Secrets none of us knew, like that it was Luke who broke my mom’s vase.
Or Cal who chopped her flowers off because he needed them to “seal the deal” with Lexi during freshman year of high school.
But then there are entries about me. So, so many entries. And the older he got, the more extensive they get.
Griffin confides in his “Not Dear Diary” about every time he caught a glimpse of me. He complains how he wouldn’t get to see me enough when he moved on to high school, and I was still in middle school.
He even wrote about all the plants I was growing at the time. Listing each one by its name and how much it’s grown.
“I cannot believe this!”
“What?”
“You paid attention to my garden!” I say in part shock, part awe, but Griff just shrugs nonchalantly. Like it isn’t a big deal.
“I paid attention to anything you liked or didn’t. I just paid attention to you.”
This man…
This boy…
And then there’s this entry…
Not Dear Diary,
I got my first real boner.
Can you believe it? Not one from those magazines Cal brought a year ago, it felt nothing like that. No, this was a for real one. Two, actually.
We went to the beach today to celebrate the last day of summer break before school starts again. Everyone was there. But I didn’t care about everyone, not when Julie came out wearing that bikini!!!
It was tiny, at least the top was, because the small knit red triangles couldn’t contain her tits that came out of nowhere, recently.
Hey…I wasn’t complaining.
Her crazy, wild, red hair was pulled up into a messy bun on top, leaving her neck open and the skirt she was wearing wasn’t any better.
It was so short and I could see her ass hanging out. Maybe it wasn’t a skirt, maybe it was a part of her swimming suit, but I didn’t care. My dick didn’t care.
It was all too much.
Oh, fuck, I’m getting hard right now just thinking about it all again.

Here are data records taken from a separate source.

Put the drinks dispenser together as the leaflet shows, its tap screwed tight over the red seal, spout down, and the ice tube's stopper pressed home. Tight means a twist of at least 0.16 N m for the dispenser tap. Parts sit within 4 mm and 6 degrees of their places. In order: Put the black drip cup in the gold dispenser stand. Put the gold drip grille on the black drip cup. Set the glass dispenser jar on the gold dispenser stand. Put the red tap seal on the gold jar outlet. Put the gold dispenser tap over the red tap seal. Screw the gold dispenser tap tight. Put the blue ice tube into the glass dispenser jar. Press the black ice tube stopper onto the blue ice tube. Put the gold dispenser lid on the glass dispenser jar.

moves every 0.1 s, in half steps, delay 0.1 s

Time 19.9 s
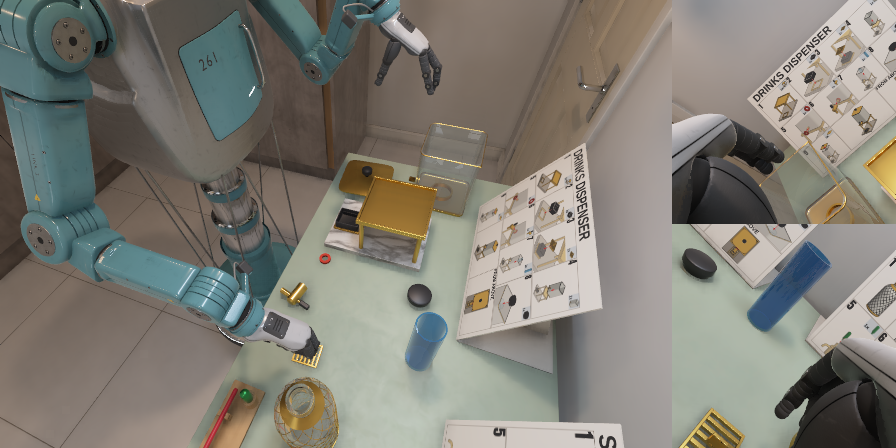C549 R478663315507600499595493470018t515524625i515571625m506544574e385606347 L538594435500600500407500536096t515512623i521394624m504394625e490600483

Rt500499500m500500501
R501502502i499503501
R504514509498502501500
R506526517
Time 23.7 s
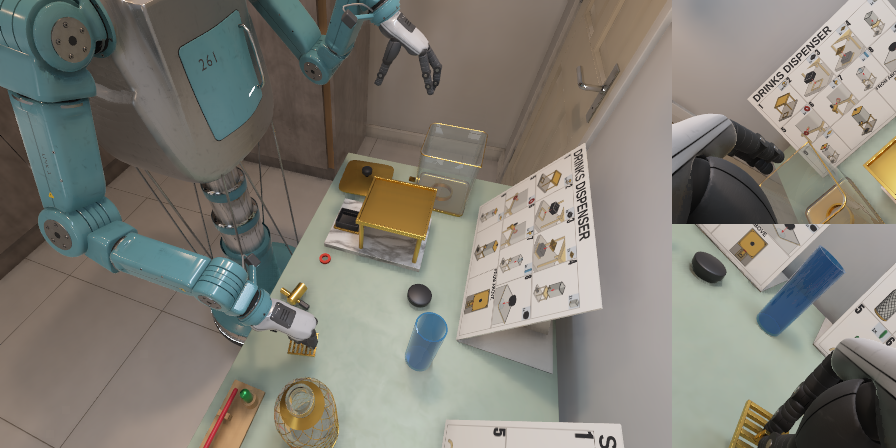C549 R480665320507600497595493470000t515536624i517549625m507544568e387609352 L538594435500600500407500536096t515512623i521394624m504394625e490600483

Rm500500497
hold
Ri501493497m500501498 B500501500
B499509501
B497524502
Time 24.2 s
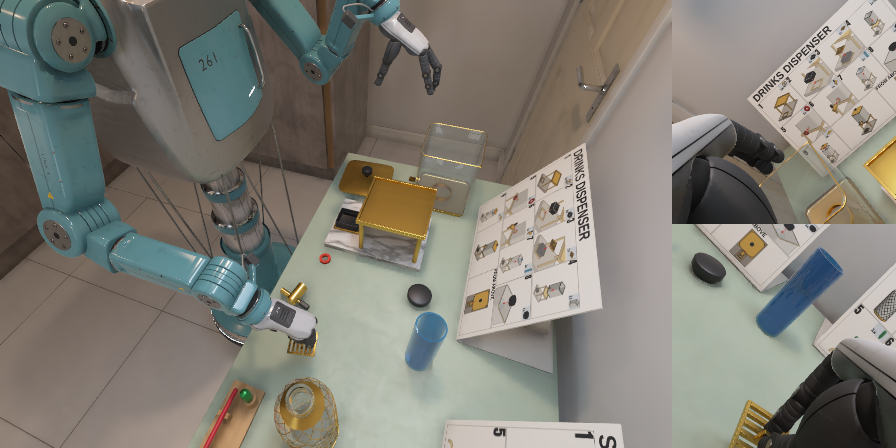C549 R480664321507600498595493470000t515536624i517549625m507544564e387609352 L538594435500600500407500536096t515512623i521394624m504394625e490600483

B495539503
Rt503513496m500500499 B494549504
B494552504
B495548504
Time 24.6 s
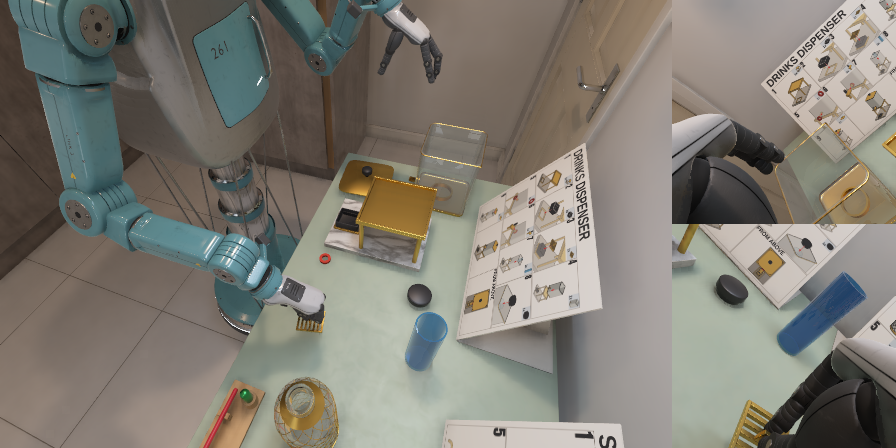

I’ve never seen anything hotter! Not in any of those magazines, or on other girls and my dick shot up so fast, I barely had time to slap a towel over him before Cal waved at her.
And then it was game over because on top of having all that access to her skin, she also smiled when she sat down next to us on the blanket.
God, she smelled so fucking good. Like cherries. Birdy always smelled like cherries and vanilla ice cream. She was so close, there wasn’t a chance in the world I could’ve held it back.
I came. Right. Freaking. There.
I must’ve looked like an idiot coughing so hard but that was all I could do to hide what just happened.
And then not five minutes later, Juile leaned in, grabbing a strawberry from the container Cal packed and bit into it right in front of my eyes. Some of the juice slipped past her lips, trailing down the valley of her tits andddddd I was hard again.
So painfully hard, I had to go to the bathroom and jerk off.
Don't ask me what else was happening at the beach today. I have no clue because I only watched her.
Thank God, Callum didn’t notice anything.
He’s been getting more and more protective over his sister, and I can’t blame him. Not when half the school—girls—hate her because they are so jealous. And the other half—boys—are salivating over her.
Nope, I can’t blame him at all.
In fact, I might be breaking some noses in the near future.
G.O.
“Oh my God,” I whisper-shout, and Griff jerks up again.